E) Layering: different layers, different abstractions
Look for:
- Upper layers duplicating lower-layer APIs.
- Pass-through methods/variables across multiple layers.
- Decorator stacks that multiply shallow interfaces.
Fix strategies:
- Collapse layers that don’t add a distinct abstraction.
- Reassign responsibilities so each layer adds real value.
- Expose lower-level APIs directly when the upper layer adds no abstraction.
F) Error handling: reduce exception surface area
Look for:
- Defensive “throw everywhere” patterns.
- Exceptions that callers can’t realistically handle.
- Many special-case checks scattered across the codebase.
- Exception-handling branches that are untested/unreachable.
Fix strategies:
- Define errors out of existence by changing semantics so the “error” cannot occur (or becomes normal behavior).

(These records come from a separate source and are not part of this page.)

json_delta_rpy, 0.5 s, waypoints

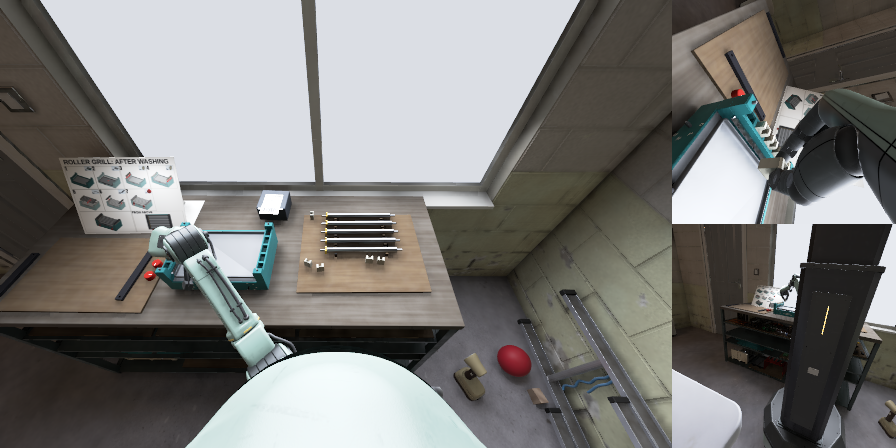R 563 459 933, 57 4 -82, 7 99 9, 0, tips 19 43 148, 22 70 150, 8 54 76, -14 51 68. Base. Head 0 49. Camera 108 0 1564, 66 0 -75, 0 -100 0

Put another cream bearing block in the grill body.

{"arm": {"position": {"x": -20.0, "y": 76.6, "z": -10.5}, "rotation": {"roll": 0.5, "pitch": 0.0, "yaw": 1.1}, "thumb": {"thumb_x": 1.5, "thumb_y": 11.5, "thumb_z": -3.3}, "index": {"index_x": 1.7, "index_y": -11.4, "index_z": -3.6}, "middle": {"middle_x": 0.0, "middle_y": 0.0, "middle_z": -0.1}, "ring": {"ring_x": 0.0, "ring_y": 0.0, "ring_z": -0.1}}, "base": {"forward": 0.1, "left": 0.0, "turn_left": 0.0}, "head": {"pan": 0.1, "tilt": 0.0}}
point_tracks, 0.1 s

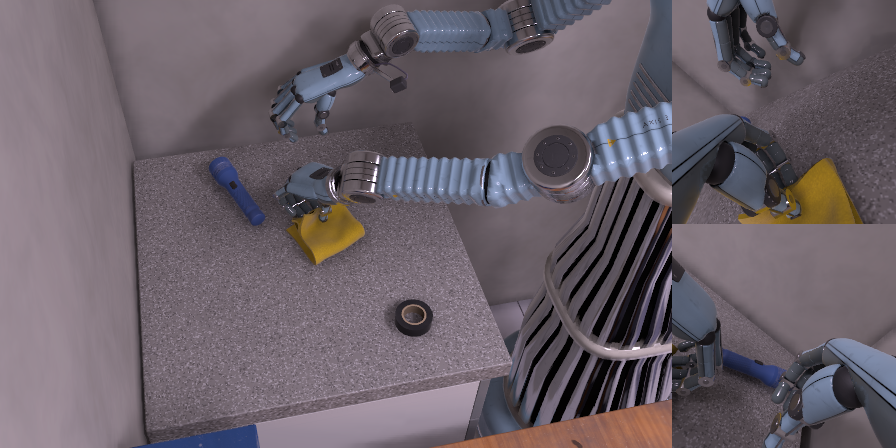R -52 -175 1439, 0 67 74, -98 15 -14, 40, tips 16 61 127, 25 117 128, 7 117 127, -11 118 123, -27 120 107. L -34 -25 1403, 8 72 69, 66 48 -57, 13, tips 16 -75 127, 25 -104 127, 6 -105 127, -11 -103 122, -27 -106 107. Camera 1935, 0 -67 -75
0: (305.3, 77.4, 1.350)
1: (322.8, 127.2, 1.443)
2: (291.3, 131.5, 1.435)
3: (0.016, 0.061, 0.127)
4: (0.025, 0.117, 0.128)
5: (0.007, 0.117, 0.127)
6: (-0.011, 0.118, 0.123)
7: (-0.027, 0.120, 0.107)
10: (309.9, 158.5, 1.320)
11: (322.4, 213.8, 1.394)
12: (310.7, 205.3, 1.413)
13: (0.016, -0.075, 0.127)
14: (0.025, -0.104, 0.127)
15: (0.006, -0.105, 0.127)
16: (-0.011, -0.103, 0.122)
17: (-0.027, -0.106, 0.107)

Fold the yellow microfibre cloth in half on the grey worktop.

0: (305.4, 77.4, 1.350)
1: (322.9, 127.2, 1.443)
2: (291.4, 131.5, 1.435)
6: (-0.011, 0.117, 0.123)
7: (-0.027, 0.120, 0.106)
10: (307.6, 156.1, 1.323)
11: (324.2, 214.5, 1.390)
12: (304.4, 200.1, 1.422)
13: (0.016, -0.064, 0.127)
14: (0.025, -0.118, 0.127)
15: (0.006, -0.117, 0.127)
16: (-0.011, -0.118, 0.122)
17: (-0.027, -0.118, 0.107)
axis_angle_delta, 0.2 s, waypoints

- Mask/collapse related failures into fewer handling sites.
- If an error is unrecoverable, prefer a clear “panic/fail fast” boundary rather than half-handling everywhere.

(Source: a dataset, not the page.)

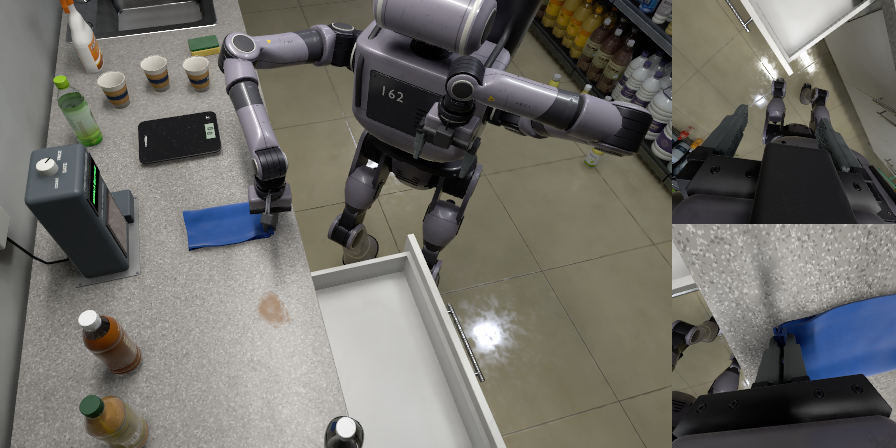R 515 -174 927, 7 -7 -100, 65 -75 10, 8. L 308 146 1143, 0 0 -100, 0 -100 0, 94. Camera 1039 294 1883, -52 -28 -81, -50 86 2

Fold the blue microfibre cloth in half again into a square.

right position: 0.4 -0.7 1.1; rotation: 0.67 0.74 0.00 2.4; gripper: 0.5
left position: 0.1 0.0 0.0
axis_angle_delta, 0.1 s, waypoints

- Before introducing a new error/exception: describe exactly how the caller will handle it.
G) Comments & documentation (abstraction + non-obvious info)
Look for:
- Public methods without an interface/contract comment.
- Comments that restate code (noise).
- Missing “why” on non-obvious algorithms, invariants, or tricky edge cases.
- Implementation details leaking into interface docs (wrong abstraction level).
Fix strategies:
- Add header/interface comments that define the contract.
- Add “why” comments for non-obvious design decisions.
- Remove comments that merely repeat code and refactor code to be more obvious.
H) Naming, consistency, obviousness
Look for:
- Vague names; “hard to name” entities that likely hide an unclear abstraction.
- Local inconsistencies (same concept named differently across files).
- Non-obvious code where the reader must simulate mentally to understand.
Fix strategies:
- Rename to encode intent and invariants.
- Align naming and patterns within a subsystem.
- Rewrite small sections for clarity; prefer readability over cleverness.
Output template (required)
Executive summary
- 3–7 bullets: biggest complexity drivers, where they show up, what to do next.
Scorecard (0–5)
Rate each area briefly with 1–2 sentences:
- Deep modules
- Information hiding/leakage
- Interface common-case usability
- Layering/abstraction boundaries
- Error handling strategy
- Comments/contracts
- Naming/consistency/obviousness
Findings (prioritized)
For each finding:
- Title (short)
- Principle violated (e.g., information leakage, shallow module, overexposure)
- Evidence (files/symbols; concrete snippet description)
- Impact
- Change amplification? Cognitive load? Unknown unknowns?
- Recommendation
- Smallest safe change first
- Design-it-twice alternatives (required for top 2–3 findings)
- Risk & test plan
- What to verify; what tests to add/run
Suggested investment plan
- Quick wins (small refactors/docs)
- Medium refactors (module/interface reshaping)
- Long-term (architecture boundary shifts)
Quality bar
- Prefer fewer, deeper findings over a long list of nits.
- Every recommendation must reduce overall complexity for future changes.
- If you claim something is “complex”, explain what it forces readers/callers to know.